Each stylesheet entry has a symbolic id by which it is referenced in other commands, and a textual description, which is inserted into the RTF file as the style name.

TIP -- Some RTF style names are interpreted specially by various word processors; see 2.6. ``Special style names'', below.

If -basedon is specified, then all of the style properties listed in the named styleid are copied to the style being defined. Parameters in the new style override those in the base style. styleid must be the id of a previously-defined style of the same type (paragraph, character, or section).

Style properties are specified as a list of param-value pairs. Parameters map (more or less) onto RTF control words. Parameter values take one of several forms, depending on the parameter. Boolean parameters specify true/false values; the value must be 1 or 0. Flag parameters are like booleans, but the parameter can only be turned on (flag parameters correspond to properties which are off by default and turned on by the presence of an RTF control word.) Dimension parameters specify a length as a number followed by a unit name, e.g., 12pt, 0.5in; see 2.1.1. ``Dimensions'' for more details. Other parameters may be integers, a list of enumerated values, or some other type as described below.

2.1.1 Dimensions

Most RTF control words expect lengths to be specified in twips; others expect them to be specified in half-points. There are 20 twips to a point, and there are 72 points to an inch.

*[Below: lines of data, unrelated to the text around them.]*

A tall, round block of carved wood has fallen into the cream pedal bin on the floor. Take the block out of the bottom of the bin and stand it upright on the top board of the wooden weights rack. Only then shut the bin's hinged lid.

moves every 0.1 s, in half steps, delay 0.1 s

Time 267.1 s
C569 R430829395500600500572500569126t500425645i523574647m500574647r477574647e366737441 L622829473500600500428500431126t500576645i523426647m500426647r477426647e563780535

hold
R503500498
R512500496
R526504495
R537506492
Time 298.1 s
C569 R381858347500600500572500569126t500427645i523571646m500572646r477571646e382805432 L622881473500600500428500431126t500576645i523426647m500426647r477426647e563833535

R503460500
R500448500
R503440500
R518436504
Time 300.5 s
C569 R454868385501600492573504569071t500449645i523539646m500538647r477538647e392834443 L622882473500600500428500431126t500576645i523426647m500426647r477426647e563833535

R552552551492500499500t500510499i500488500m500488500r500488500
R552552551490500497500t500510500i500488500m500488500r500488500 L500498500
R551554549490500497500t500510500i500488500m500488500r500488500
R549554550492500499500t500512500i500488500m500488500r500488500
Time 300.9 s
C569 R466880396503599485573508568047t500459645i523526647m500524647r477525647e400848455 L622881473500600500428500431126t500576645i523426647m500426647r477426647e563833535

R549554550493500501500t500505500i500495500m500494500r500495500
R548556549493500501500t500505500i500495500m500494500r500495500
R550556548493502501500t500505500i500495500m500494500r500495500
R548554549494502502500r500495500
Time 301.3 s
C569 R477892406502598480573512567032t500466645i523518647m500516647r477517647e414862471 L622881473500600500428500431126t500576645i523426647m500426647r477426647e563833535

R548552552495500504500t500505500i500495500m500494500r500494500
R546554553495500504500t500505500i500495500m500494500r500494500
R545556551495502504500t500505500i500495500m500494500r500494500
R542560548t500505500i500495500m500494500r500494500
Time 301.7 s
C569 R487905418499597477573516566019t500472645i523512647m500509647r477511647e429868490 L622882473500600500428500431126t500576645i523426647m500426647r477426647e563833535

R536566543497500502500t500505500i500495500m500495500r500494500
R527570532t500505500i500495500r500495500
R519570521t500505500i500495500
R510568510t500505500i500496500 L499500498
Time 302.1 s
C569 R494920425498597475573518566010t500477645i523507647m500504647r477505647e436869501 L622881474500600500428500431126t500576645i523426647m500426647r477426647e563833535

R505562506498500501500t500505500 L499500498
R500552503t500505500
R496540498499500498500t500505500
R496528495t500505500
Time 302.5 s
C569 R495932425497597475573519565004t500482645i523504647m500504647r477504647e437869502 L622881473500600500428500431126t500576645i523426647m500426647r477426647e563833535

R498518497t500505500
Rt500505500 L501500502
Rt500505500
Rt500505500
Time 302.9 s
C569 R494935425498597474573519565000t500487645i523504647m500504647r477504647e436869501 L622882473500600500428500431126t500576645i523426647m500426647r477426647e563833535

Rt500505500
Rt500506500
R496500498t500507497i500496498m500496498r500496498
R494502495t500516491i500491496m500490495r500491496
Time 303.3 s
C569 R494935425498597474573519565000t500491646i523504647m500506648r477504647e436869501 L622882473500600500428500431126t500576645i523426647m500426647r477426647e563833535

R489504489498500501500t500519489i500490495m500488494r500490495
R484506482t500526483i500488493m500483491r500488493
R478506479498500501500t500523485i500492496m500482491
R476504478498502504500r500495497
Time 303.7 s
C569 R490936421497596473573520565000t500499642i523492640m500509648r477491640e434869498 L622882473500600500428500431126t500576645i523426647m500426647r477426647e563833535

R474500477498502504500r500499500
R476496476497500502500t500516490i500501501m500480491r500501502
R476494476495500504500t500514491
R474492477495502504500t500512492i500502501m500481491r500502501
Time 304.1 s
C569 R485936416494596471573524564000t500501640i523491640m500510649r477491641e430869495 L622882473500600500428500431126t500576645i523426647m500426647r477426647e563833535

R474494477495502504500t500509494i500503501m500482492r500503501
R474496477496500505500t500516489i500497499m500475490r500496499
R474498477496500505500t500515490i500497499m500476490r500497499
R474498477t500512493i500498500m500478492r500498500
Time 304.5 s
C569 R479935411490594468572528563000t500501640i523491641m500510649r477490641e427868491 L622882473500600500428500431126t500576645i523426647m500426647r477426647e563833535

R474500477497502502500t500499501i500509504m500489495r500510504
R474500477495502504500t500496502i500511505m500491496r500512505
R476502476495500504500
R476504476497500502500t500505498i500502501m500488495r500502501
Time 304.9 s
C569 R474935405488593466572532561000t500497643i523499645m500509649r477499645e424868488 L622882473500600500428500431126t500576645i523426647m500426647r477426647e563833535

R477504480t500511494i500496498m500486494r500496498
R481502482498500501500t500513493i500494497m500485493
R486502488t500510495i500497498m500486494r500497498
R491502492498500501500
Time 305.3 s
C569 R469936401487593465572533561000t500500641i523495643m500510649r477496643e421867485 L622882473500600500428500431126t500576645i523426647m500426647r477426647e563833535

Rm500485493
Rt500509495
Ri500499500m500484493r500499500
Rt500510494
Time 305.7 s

NOTE -- There are several definitions of a ``point''; RTF uses the conventional DTP definition of exactly 72 points to the inch.

Since twips and half-points are not a very convenient way to specify lengths, RATFINK allows you to specify dimensions in terms of other units and converts to twips or half-points as appropriate.

Dimension specifications are decimal numbers, with an optional minus sign and fractional part, followed immediately by one of the following units:

in
inches
pt
points (1 point = 72 inches)
pc
pica
picas (6 picas = 1 inch)
twip
1/20th point
mm
millimeters (but see note)
cm
centimers (but see note)

NOTE -- Due to roundoff errors in converting millimeters to twips, the metric units are unreliable. Also, different versions of Word seem to use different rounding conventions. It's best to avoid cm and mm if possible.

For example,

rtf:paraStyle body "Body Text" {
    FontSize  10pt
    LineSpacing  12pt
    LeftMargin  1in
    FirstIndent  0.5in
}

The rtf:cvTwips and rtf:cvHalfpts functions convert dimension specifications to twips and half-points, respectively.

rtf:cvTwips dimension

Returns the value of dimension in twips, rounded to the nearest integer.

rtf:cvHalfpts dimension

The same as rtf:cvTwips, but returns the value in half-points.

2.1.2 Fonts

NOTE -- At present, the available fonts are hard-coded and may not be changed.

The available fonts are:

roman
The default font; currently Times New Roman
sans
A sans-serif font; currently Arial
mono
A monospaced font; currently Courier New

2.1.3 Tab stops

Every paragraph style may include its own set of tab stops. This is specified by the TabStops paragraph style property.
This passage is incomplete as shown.